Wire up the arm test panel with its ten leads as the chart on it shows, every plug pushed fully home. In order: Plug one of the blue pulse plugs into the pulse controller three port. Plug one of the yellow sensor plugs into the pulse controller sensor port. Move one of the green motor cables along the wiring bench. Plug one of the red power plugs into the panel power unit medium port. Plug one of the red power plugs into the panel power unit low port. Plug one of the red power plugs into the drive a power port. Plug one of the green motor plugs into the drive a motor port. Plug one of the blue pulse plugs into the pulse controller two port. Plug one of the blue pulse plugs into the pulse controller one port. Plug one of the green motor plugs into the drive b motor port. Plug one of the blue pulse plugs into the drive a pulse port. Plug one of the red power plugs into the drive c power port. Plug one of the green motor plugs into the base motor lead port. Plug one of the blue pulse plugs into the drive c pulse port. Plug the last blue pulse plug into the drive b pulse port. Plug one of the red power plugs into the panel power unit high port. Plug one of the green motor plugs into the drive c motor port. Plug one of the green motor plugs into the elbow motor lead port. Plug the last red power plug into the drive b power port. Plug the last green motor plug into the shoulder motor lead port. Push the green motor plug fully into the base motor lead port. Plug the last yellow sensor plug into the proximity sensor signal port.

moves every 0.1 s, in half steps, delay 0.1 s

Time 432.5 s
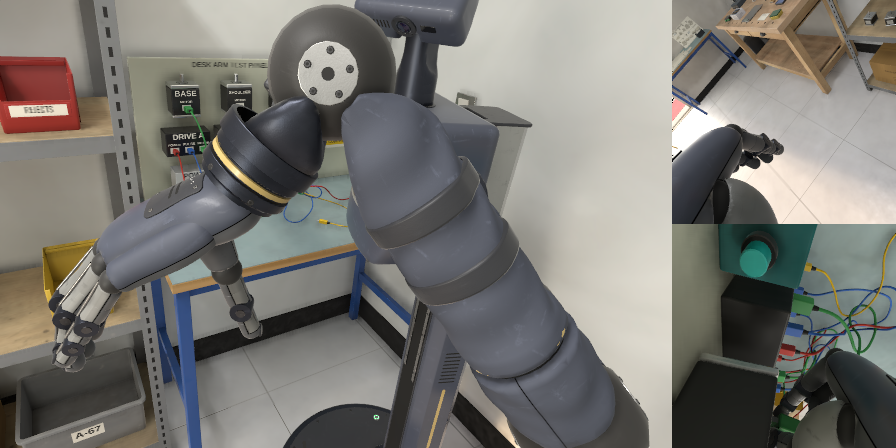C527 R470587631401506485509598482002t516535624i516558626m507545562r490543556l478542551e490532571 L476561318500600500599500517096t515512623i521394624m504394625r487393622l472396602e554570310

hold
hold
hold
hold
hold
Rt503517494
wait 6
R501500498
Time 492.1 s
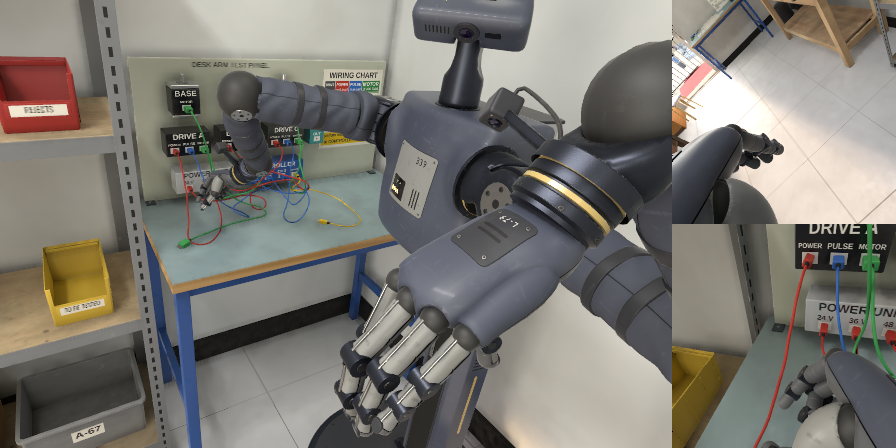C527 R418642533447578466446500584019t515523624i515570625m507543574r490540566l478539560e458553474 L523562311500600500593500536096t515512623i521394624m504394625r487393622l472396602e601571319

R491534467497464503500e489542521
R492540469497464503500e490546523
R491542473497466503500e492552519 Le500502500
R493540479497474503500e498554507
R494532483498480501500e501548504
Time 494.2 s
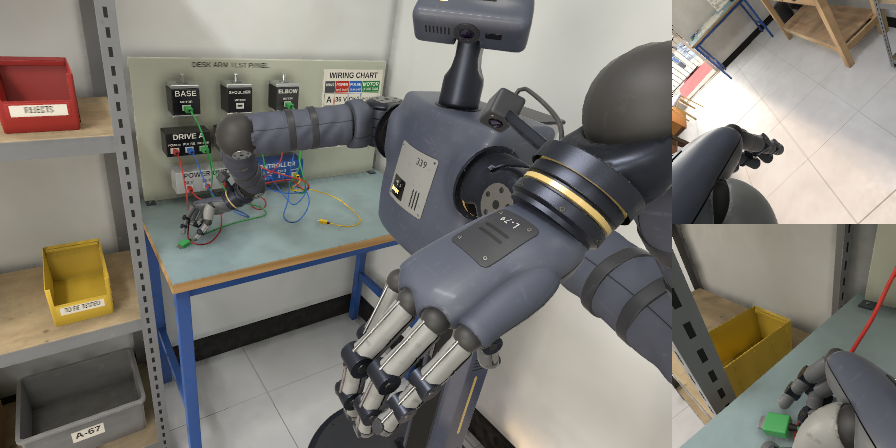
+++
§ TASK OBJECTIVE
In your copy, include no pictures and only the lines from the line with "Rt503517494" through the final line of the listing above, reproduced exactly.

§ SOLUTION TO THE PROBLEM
Rt503517494
wait 6
R501500498
Time 492.1 s
C527 R418642533447578466446500584019t515523624i515570625m507543574r490540566l478539560e458553474 L523562311500600500593500536096t515512623i521394624m504394625r487393622l472396602e601571319

R491534467497464503500e489542521
R492540469497464503500e490546523
R491542473497466503500e492552519 Le500502500
R493540479497474503500e498554507
R494532483498480501500e501548504
Time 494.2 s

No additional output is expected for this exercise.